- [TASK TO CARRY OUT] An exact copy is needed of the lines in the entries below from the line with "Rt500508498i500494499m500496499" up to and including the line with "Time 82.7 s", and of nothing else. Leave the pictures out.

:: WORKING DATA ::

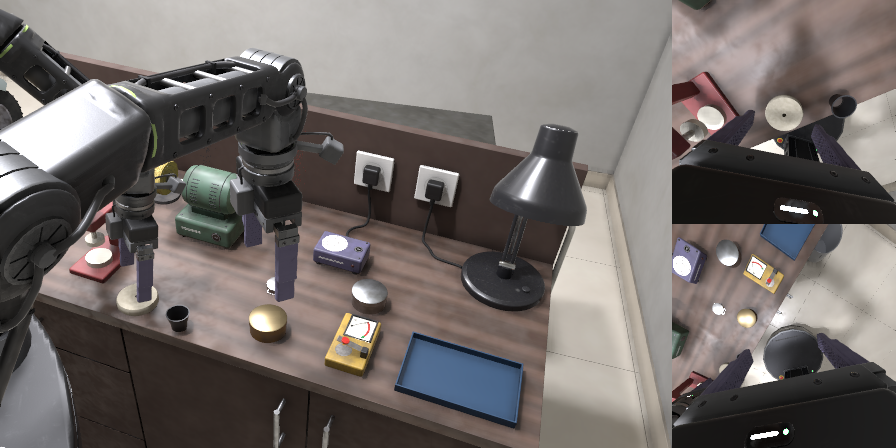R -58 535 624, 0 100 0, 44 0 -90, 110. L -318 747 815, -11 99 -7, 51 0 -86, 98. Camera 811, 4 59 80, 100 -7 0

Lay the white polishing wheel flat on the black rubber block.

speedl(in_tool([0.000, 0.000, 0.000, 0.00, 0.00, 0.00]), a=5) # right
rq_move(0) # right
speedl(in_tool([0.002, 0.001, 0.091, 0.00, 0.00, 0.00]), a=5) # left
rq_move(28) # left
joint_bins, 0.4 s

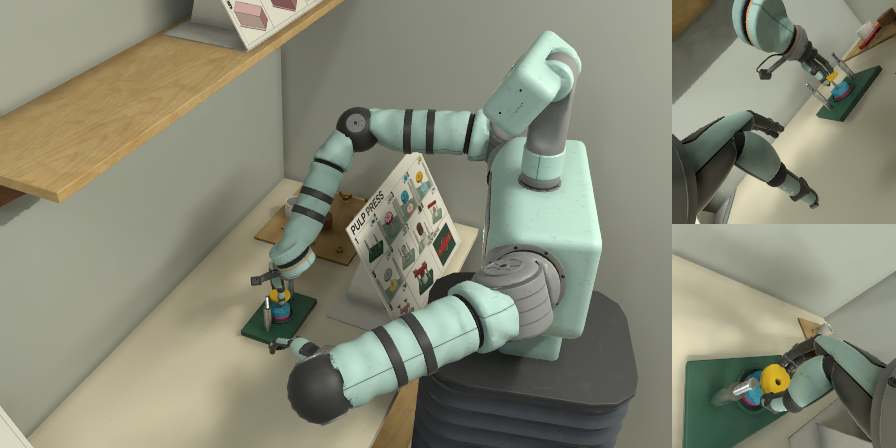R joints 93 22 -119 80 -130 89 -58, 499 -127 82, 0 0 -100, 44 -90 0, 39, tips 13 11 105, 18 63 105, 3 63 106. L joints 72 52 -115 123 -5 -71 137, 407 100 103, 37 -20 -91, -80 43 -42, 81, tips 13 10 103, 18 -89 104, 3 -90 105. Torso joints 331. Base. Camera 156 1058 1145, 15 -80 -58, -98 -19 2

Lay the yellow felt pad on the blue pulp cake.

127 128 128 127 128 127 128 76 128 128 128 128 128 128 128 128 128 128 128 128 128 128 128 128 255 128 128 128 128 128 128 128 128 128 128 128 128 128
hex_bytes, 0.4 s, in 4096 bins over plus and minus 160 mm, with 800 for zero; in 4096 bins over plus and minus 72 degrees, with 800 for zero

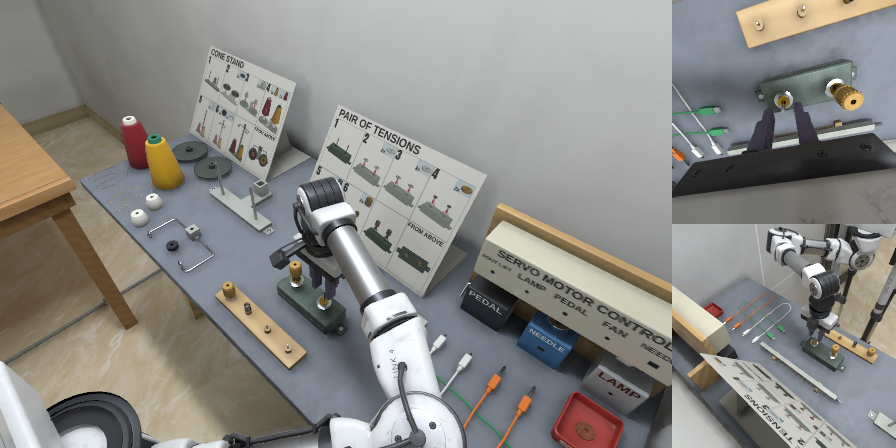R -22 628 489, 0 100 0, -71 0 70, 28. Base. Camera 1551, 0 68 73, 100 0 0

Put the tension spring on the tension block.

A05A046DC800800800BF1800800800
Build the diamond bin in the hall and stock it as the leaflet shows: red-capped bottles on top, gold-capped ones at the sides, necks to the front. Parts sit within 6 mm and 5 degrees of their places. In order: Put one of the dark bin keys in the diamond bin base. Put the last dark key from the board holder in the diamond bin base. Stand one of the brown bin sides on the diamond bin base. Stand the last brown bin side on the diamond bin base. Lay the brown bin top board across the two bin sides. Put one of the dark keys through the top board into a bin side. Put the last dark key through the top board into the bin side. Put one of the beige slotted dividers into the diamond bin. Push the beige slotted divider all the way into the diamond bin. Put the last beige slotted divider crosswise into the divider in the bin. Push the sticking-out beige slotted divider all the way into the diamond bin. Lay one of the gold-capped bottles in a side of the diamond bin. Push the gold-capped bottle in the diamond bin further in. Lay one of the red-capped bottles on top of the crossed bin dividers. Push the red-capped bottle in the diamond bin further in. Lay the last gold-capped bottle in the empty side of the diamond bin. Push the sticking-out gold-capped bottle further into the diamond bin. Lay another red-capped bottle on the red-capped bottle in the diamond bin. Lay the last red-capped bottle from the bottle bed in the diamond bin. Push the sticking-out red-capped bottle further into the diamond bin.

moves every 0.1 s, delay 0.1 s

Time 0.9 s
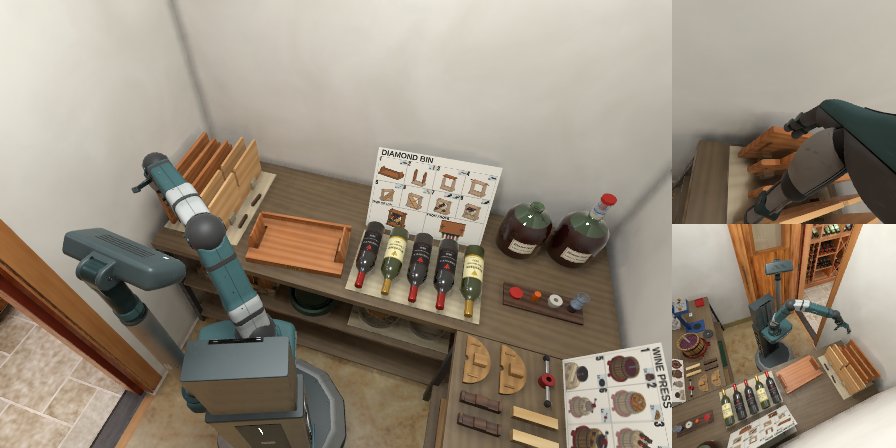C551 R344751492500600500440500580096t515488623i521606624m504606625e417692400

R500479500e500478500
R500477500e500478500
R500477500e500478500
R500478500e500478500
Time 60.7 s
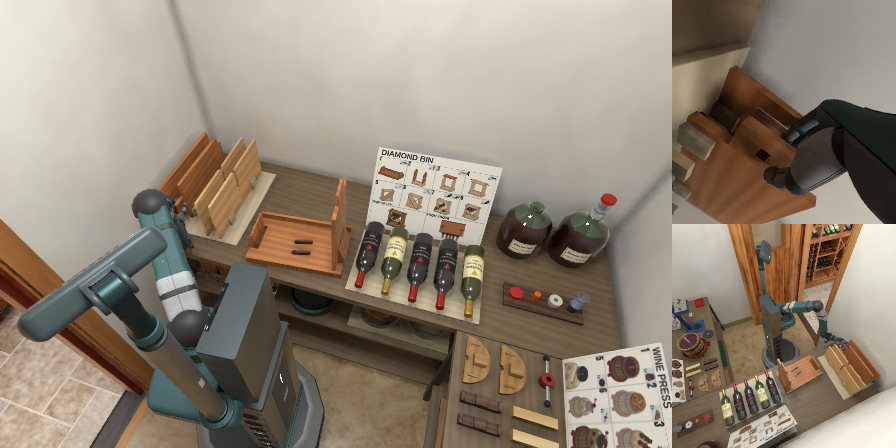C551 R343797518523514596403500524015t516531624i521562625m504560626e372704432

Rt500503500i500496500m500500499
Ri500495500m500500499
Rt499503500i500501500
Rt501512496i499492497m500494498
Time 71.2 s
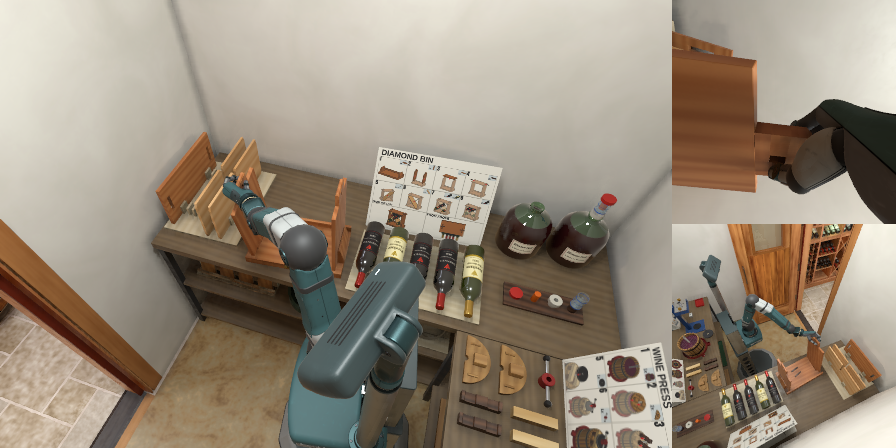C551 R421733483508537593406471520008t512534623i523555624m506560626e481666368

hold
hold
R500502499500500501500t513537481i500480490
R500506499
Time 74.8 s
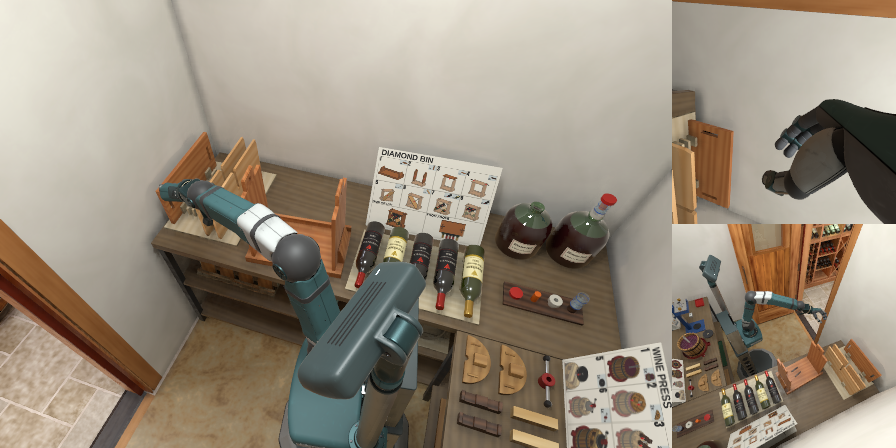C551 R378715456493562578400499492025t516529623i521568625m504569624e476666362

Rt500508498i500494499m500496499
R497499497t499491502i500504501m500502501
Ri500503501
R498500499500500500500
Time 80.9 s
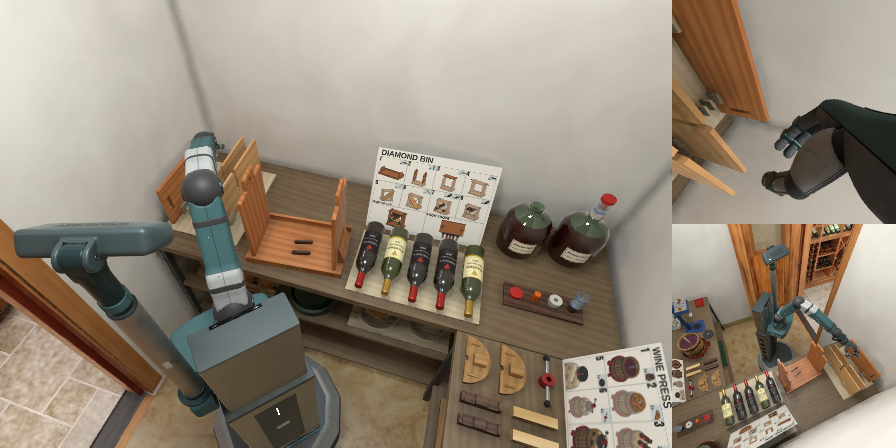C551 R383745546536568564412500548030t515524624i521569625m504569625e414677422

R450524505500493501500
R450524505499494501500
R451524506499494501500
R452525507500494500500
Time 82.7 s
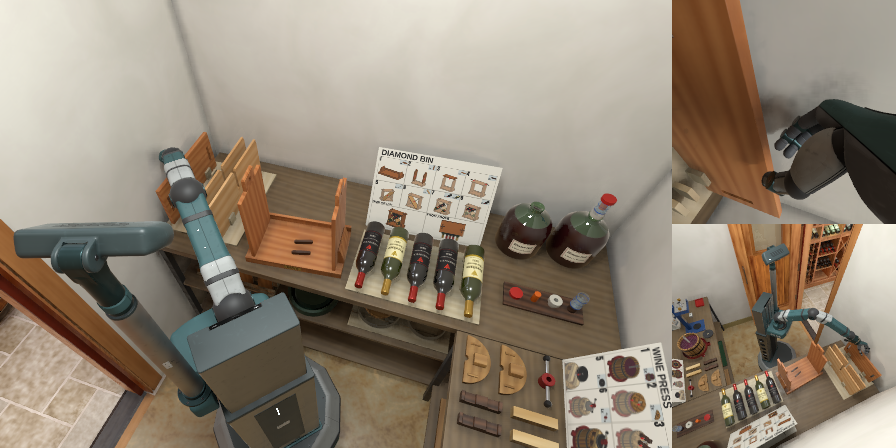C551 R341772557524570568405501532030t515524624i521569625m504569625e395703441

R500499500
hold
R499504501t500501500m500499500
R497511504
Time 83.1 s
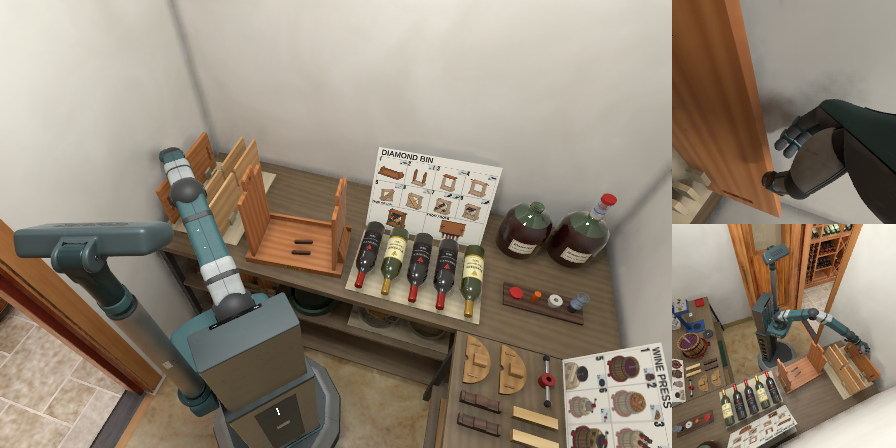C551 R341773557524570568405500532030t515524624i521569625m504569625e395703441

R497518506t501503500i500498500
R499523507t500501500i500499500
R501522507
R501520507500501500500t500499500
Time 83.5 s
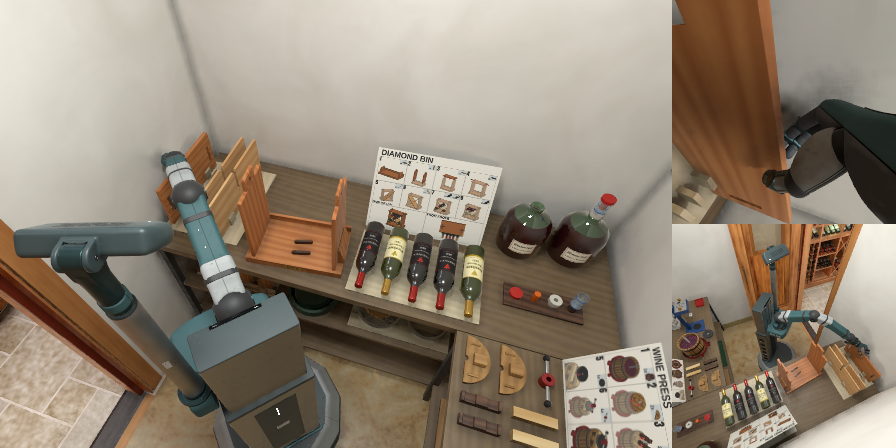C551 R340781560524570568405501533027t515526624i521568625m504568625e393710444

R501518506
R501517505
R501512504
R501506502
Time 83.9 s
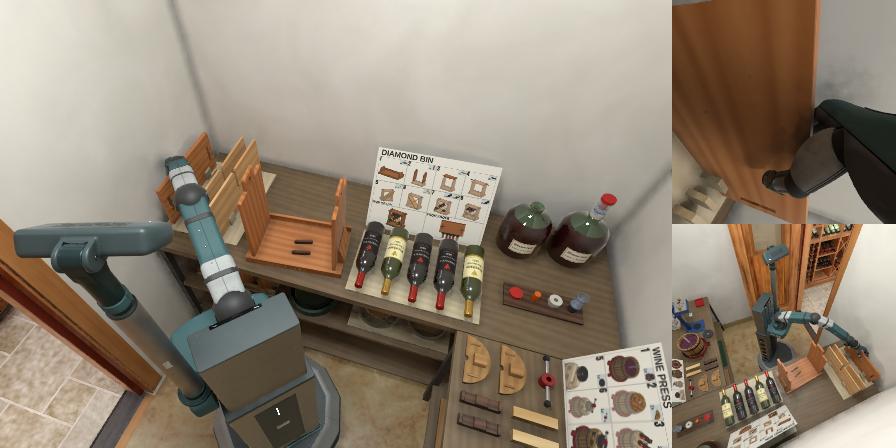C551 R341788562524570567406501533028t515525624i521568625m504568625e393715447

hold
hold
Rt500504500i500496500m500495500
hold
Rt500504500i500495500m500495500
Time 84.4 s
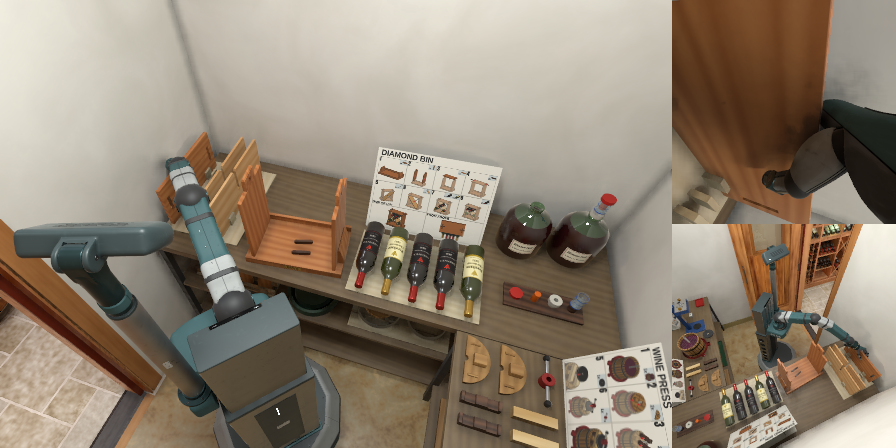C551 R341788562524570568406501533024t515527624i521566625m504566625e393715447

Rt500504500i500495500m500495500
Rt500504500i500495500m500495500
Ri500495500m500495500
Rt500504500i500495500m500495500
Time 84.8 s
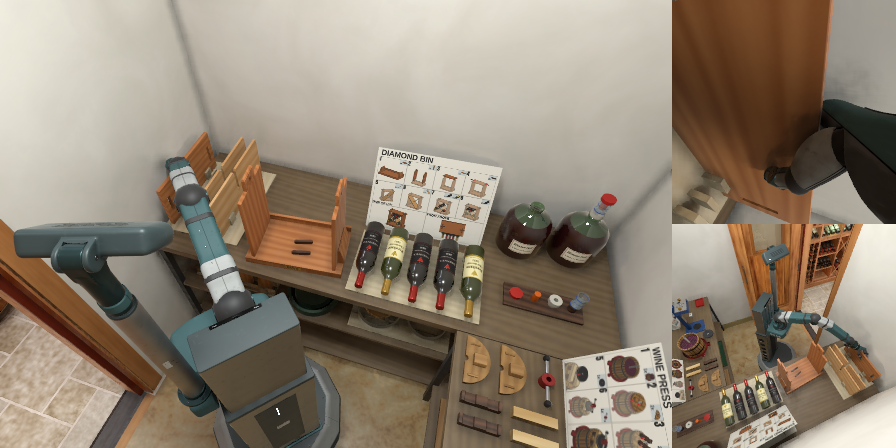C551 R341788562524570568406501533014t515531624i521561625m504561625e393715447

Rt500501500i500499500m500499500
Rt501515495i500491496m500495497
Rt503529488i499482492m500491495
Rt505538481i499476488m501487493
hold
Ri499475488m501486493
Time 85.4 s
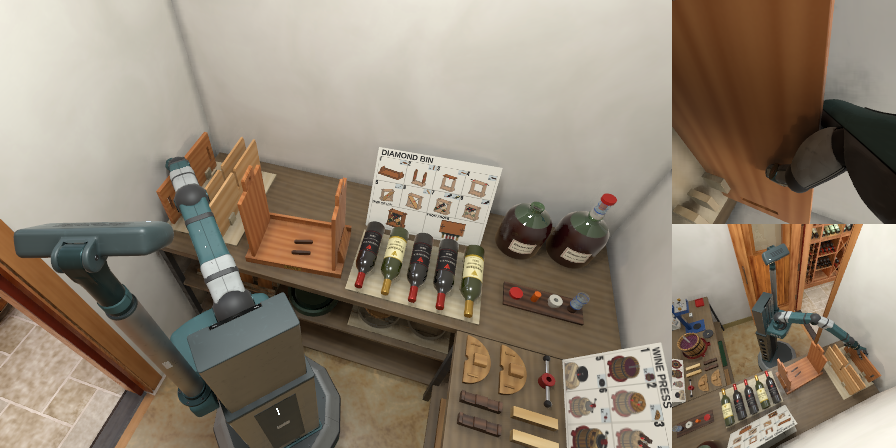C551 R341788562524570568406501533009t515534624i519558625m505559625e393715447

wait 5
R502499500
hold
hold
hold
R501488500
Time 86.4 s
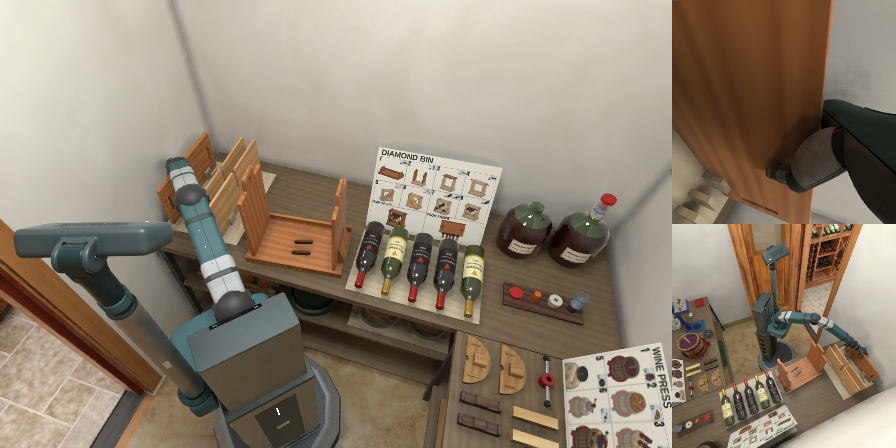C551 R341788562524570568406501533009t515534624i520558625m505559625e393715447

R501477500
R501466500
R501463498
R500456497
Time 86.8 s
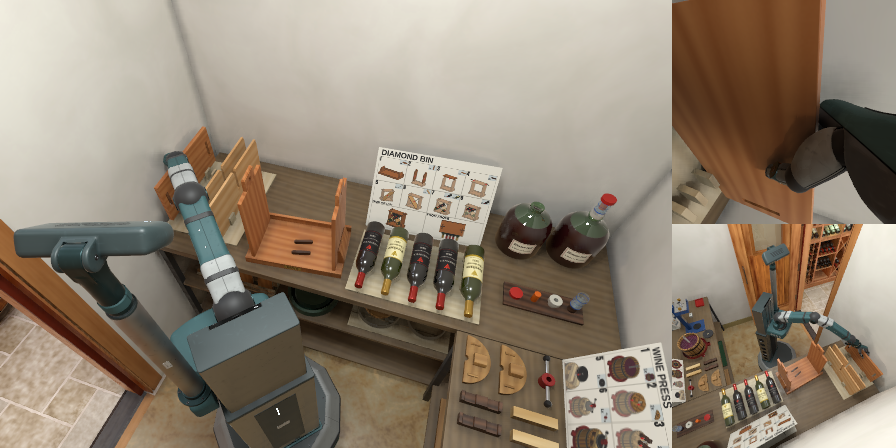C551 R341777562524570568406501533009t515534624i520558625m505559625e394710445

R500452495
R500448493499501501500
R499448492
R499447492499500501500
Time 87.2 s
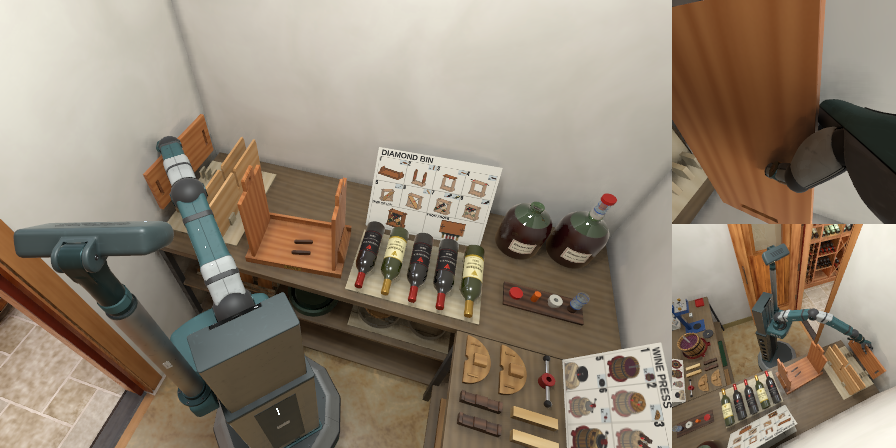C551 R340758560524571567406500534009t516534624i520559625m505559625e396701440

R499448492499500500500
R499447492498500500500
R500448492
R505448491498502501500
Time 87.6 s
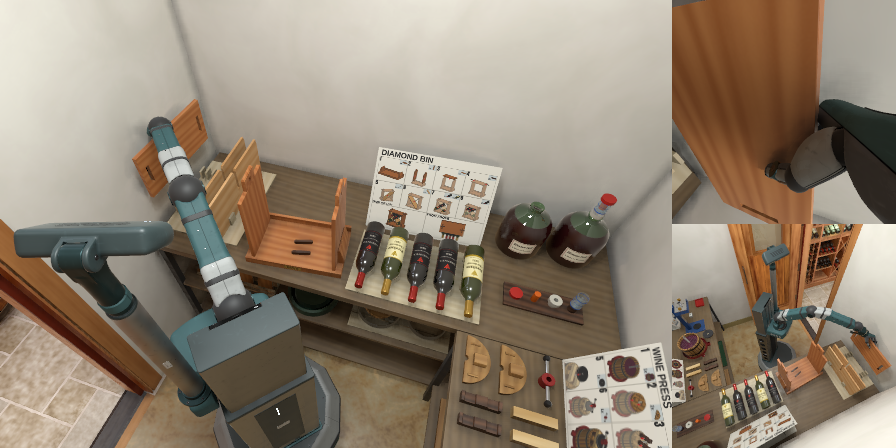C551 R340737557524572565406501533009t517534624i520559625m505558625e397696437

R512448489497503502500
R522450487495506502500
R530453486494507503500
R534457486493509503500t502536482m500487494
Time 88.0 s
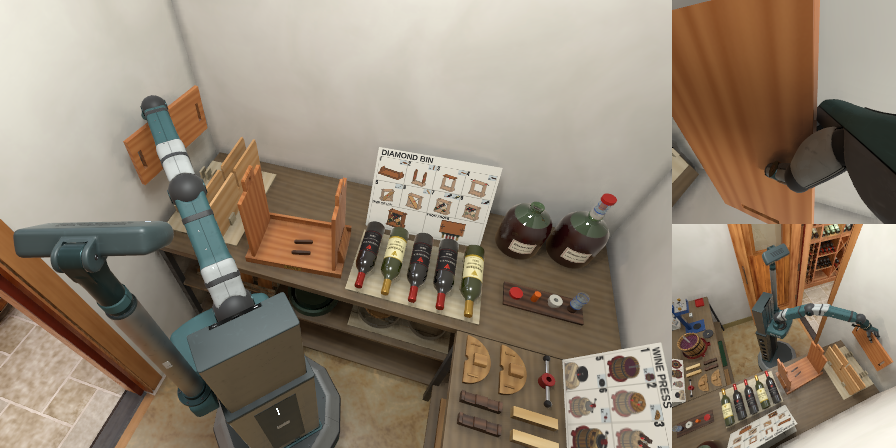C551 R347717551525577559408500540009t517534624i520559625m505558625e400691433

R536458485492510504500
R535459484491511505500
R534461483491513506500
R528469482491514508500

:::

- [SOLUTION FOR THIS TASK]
Rt500508498i500494499m500496499
R497499497t499491502i500504501m500502501
Ri500503501
R498500499500500500500
Time 80.9 s
C551 R383745546536568564412500548030t515524624i521569625m504569625e414677422

R450524505500493501500
R450524505499494501500
R451524506499494501500
R452525507500494500500
Time 82.7 s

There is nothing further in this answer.